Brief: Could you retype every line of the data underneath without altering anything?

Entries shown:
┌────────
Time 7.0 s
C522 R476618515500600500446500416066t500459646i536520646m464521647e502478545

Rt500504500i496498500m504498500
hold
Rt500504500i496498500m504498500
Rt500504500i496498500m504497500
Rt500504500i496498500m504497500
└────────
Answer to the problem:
Time 7.0 s
C522 R476618515500600500446500416066t500459646i536520646m464521647e502478545

Rt500504500i496498500m504498500
hold
Rt500504500i496498500m504498500
Rt500504500i496498500m504497500
Rt500504500i496498500m504497500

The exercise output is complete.